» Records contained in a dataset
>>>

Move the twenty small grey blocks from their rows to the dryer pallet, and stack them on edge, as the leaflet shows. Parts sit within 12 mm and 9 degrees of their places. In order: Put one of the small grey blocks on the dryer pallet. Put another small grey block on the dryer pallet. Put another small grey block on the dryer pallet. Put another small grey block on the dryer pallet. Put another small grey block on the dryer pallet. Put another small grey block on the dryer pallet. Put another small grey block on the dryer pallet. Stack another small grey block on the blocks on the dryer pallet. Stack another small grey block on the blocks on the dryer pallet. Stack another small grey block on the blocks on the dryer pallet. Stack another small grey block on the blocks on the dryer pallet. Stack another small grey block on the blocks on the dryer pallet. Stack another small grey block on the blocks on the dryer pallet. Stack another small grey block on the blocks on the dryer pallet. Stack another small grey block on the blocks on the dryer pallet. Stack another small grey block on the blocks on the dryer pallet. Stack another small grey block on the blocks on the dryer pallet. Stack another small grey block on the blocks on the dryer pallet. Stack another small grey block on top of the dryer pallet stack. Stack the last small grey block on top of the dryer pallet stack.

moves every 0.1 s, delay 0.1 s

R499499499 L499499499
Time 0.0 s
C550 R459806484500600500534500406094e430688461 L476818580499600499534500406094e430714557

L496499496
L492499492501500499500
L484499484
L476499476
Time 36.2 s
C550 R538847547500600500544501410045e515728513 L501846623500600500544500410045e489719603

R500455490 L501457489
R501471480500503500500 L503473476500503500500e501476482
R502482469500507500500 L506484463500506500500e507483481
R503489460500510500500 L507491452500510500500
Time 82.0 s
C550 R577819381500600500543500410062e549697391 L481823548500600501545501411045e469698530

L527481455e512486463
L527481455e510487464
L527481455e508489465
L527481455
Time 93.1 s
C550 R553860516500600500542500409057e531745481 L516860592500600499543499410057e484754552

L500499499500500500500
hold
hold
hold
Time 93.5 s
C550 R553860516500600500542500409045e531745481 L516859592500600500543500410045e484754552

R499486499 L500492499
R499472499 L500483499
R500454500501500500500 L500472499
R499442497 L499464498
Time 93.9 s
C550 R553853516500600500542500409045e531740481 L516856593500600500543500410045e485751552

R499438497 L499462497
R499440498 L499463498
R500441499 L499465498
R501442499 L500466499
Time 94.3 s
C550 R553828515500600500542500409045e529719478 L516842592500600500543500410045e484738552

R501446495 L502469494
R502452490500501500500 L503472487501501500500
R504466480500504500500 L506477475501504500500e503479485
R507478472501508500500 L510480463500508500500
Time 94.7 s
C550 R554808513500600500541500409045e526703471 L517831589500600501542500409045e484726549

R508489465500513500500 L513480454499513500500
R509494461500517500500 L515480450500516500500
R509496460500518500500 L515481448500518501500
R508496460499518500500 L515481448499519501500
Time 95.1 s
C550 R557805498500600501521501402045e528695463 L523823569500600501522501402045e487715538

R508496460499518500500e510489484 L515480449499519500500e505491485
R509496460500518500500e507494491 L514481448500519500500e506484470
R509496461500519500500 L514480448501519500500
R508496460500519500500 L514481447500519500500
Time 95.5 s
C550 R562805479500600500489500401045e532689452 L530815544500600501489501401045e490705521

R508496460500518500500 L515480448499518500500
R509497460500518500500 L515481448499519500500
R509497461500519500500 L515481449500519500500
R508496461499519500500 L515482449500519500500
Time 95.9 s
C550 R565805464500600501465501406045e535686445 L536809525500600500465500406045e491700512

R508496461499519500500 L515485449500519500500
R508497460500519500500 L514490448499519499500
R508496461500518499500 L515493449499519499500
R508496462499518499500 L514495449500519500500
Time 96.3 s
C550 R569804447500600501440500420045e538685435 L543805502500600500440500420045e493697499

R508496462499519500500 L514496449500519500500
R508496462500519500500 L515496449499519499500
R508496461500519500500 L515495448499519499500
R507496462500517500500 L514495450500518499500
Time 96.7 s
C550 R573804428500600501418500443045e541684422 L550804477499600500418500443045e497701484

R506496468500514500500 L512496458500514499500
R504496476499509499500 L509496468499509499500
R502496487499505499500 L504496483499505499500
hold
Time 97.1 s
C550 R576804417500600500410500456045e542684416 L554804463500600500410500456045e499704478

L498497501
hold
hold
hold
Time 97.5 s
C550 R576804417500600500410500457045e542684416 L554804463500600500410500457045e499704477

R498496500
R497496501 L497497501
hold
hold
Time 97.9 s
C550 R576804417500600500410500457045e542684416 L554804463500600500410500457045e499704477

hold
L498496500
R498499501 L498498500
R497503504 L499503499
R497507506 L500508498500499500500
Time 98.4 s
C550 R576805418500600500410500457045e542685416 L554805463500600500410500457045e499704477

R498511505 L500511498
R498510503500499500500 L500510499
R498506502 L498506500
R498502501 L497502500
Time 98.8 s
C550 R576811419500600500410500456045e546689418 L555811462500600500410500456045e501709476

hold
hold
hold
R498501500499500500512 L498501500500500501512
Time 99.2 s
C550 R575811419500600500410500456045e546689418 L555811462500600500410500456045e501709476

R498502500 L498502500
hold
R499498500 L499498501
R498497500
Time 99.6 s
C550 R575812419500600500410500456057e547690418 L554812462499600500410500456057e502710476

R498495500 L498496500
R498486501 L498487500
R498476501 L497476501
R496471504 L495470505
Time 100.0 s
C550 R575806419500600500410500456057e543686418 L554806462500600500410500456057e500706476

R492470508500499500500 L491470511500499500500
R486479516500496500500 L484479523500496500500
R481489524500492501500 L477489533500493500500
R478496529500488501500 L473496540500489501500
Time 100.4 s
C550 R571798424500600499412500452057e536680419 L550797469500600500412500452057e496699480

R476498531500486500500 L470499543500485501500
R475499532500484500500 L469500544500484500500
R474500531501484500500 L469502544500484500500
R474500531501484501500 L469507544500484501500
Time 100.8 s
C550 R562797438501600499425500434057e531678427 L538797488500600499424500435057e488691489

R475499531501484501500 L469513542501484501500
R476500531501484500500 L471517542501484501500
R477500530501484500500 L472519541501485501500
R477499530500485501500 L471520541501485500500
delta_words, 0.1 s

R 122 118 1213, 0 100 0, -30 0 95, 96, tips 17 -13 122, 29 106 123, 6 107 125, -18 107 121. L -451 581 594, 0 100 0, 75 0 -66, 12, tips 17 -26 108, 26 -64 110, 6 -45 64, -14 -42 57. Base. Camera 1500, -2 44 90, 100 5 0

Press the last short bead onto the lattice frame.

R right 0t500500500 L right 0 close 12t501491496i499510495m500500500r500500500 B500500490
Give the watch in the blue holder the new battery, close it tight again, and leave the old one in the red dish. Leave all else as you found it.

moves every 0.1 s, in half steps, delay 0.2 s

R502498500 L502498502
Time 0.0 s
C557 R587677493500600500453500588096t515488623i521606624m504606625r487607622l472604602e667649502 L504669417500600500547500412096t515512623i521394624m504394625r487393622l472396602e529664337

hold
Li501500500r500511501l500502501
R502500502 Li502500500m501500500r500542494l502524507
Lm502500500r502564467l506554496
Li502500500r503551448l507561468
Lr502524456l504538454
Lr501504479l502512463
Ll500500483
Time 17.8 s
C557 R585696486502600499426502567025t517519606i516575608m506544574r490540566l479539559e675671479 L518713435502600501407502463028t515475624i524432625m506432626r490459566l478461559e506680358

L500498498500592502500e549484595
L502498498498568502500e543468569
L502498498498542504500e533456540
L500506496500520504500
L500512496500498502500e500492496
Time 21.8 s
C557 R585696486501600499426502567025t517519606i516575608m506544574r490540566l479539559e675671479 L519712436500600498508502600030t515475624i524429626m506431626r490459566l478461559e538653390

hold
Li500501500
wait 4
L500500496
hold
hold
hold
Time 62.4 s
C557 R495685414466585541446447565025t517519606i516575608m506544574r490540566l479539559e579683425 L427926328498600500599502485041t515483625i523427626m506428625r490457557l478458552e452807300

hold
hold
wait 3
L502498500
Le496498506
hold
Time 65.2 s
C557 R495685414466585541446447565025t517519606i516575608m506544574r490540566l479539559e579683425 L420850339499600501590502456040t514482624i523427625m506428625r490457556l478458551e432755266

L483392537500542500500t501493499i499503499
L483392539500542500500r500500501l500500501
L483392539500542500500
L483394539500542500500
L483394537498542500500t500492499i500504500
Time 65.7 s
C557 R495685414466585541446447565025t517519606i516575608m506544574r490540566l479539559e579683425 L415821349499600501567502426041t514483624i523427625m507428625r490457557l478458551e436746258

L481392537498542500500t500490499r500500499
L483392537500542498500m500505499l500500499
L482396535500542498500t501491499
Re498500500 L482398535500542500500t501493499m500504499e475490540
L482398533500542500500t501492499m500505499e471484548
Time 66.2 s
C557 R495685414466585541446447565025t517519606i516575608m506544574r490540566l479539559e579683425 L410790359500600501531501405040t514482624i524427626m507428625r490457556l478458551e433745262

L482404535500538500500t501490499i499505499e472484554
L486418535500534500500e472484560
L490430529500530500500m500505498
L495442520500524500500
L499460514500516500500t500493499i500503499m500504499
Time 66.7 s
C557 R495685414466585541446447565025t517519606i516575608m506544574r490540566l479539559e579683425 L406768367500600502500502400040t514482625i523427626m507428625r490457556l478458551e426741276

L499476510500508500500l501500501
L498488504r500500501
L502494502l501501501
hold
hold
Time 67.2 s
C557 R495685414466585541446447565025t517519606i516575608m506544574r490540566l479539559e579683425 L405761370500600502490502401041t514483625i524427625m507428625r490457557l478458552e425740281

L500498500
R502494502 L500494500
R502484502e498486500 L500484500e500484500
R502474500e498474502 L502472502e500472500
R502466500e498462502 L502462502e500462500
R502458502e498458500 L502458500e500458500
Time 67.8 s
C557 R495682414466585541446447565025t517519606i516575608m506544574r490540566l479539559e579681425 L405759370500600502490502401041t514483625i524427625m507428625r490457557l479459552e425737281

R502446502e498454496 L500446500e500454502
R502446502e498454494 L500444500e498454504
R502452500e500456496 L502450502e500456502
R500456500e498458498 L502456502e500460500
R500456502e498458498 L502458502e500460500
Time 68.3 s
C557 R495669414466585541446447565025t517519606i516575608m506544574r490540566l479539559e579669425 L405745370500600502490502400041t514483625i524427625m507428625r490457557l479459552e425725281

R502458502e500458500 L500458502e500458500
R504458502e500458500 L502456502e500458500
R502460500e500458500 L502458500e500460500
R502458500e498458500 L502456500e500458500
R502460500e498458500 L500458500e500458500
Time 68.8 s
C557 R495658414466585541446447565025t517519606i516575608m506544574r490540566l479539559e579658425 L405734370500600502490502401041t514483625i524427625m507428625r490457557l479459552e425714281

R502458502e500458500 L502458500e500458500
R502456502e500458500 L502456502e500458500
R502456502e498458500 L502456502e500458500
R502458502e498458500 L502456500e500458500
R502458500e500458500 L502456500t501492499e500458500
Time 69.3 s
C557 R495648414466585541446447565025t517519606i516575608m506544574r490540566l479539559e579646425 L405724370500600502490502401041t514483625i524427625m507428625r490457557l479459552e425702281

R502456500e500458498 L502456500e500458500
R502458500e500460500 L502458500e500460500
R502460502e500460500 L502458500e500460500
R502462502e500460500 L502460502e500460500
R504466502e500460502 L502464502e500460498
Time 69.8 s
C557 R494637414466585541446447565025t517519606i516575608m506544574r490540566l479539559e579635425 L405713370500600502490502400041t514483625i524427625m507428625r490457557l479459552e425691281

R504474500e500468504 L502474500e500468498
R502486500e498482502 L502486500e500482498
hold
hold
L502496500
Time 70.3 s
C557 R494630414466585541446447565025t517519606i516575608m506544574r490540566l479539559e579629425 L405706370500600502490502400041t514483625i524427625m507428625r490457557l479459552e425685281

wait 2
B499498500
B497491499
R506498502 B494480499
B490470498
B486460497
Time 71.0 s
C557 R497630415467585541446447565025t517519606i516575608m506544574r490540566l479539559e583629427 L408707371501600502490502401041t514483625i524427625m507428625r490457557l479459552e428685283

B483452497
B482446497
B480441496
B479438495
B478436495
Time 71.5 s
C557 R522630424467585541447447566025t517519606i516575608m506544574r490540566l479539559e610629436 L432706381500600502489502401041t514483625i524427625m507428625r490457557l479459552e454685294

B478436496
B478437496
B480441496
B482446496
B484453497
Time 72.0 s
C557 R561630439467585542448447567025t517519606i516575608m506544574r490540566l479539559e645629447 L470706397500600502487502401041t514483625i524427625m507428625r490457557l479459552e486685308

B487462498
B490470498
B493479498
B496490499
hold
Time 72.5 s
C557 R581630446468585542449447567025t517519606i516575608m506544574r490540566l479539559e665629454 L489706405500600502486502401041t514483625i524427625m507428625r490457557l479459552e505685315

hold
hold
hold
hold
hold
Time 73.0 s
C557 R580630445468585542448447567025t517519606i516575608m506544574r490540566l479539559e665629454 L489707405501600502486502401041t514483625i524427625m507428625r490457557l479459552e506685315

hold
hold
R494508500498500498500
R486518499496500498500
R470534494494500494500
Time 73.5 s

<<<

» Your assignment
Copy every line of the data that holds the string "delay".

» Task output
moves every 0.1 s, delay 0.1 s
moves every 0.1 s, in half steps, delay 0.2 s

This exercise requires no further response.